So that’s an average of… $4.5 per player. For reference Overwatch 1 sold 50 million box sales, and made $40 on each of those (outside of discounts), and a lot of those were the $60 origins edition, since that was the only version they sold physical copies of, and then there’s also however much they made from selling lootboxes.
So who is this business model benefiting exactly if the players get less stuff and the company makes less money?
Overwatch does not have 50 million active users. If this person is not accurate about one thing there is no reason to believe they are accurate about the revenue either. So we have no idea how many active users Overwatch gets or what kind of revenue its made so far.
Does Blizzard disclose the revenue number of shareholder meeting reports?
The whole paragraph that this info was taken from is specifically about launch. 50M players and $225M during an undefined launch window is how I interpret it personally. Seems the game journalists are ignoring context and making assumptions per usual.
It has 50 million accounts. Of that 26 million are active (playing each month). So probably much nearer 10 million players, maybe 15 million tops.
It made $225m in 2023, and made $100m in its first 3 months (2022). So it seems to have done pretty well.
For reference, OW1 made around $1billion in its first year. But that money tailed off very quickly once lootbox sales died off a cliff and accounts were being sold in sales for for less than $10. It was making less than $40m in its last year, possibly less than $20m, but they aren’t very open with that. Just that it was with the group of games that made only 10% of its revenue.
So yes, OW2 made “less” in the first year. But, the test will be can it keep up similar revenues year on year.
This isn’t true. It is 50m total accounts that was a “landmark” reach in the last few days.

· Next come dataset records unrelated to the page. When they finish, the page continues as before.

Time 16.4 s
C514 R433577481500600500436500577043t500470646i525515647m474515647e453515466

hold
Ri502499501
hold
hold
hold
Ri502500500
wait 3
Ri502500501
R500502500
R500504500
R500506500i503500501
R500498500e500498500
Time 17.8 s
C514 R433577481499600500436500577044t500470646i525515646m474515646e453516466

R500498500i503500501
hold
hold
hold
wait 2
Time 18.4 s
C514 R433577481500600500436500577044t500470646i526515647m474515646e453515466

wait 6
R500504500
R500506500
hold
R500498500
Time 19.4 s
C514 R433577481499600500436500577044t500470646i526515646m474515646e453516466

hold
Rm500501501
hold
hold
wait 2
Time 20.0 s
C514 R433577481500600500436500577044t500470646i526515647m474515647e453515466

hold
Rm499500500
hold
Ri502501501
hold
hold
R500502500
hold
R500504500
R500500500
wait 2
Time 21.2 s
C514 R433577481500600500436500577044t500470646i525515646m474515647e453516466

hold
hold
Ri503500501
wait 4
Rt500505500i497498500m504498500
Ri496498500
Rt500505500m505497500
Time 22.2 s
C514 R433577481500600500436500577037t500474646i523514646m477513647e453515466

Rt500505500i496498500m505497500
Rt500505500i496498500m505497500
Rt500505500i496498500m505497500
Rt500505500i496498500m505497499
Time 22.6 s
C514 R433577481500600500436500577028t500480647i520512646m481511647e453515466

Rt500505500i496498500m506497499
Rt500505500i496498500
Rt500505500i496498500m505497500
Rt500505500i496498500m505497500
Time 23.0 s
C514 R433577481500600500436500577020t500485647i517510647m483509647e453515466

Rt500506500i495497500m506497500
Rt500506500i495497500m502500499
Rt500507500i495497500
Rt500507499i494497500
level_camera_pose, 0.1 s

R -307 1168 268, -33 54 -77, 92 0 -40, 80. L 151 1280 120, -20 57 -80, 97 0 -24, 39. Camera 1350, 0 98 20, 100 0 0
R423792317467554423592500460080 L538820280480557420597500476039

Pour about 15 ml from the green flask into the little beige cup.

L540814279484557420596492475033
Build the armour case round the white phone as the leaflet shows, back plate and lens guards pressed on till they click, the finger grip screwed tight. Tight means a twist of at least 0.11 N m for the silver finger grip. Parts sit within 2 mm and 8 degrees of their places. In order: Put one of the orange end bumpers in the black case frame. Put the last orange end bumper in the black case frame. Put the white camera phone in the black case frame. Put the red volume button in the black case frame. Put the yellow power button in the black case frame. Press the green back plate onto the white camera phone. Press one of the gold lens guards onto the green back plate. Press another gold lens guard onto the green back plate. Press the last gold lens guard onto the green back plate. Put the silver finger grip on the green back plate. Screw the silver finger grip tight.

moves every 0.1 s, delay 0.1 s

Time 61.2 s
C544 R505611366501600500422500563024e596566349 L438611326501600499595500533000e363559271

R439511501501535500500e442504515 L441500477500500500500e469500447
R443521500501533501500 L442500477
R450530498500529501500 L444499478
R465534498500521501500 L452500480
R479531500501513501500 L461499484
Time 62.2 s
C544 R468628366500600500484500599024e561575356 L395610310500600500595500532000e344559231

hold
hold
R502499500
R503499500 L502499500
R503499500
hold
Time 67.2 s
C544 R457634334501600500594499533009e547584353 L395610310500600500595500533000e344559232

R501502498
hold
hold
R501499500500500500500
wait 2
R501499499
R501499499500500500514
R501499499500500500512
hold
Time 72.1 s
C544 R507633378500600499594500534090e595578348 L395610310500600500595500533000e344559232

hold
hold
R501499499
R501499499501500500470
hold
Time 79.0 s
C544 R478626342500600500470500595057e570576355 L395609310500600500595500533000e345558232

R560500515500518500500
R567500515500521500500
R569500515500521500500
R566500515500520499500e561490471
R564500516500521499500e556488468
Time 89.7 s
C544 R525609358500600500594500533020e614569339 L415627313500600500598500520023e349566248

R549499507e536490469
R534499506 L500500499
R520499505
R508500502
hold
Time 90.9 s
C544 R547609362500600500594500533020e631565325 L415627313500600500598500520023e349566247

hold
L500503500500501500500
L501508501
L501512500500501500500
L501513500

There is about 20k average on Steam (such a tiny % of people use that), and around 360k players playing within the last hour. 26m active accounts in the last 30 days. Game is up about 40% since launch.
Unironically ActiBlizz suits looking to collect fat bonuses before the Microsoft buyout went through. I’m not sure why anyone believed otherwise but OW2 was a salvage project that exists purely as a short term injection into the company. It was never intended to be a timeless beloved title or nearly as successful as the first game once was. As long as OW2 brought in decent money for year one, then it did its job. Hence why they also killed OW1 so that it could not cannibalize their own sales by simply being better in almost every way.
This is what the $225 million this thread is taking about is from? It’s just this guy’s LinkedIn summary. Even though he seems to be strictly talking launch period Overwatch 2, there is no context, dates or time periods to put to that figure.
Then their are accounts that just dont stay active every season.
Most of their money comes from a hand full of “Whales” or people with loads of expendable money. And usually not a lot of time to spend in game.
So they will not only buy store skins, but will also dump like $200+ to skip the battle pass.
On another note, any copy of overwatch sold on consoles would have a 30% cut taken from the digital and physical sales from the store their sold from.
While Physical copies get have to put up the $5~7ish dollars or so for the physical printing and shipping of the product. (this various tho greatly, and is just a rough estimate)
So blizz wasn’t making as much money off of a large chunk of those games.
Be it the PC pre steam release versions of the game do in fact get all the full $40 dollars.
look, its not complicated: one time sales give you much money, all at once. a service bunisness model with microtransactions gives you less money all at once but more money over time. wooooooooooooooooaaaaaaaaaaaaaah right?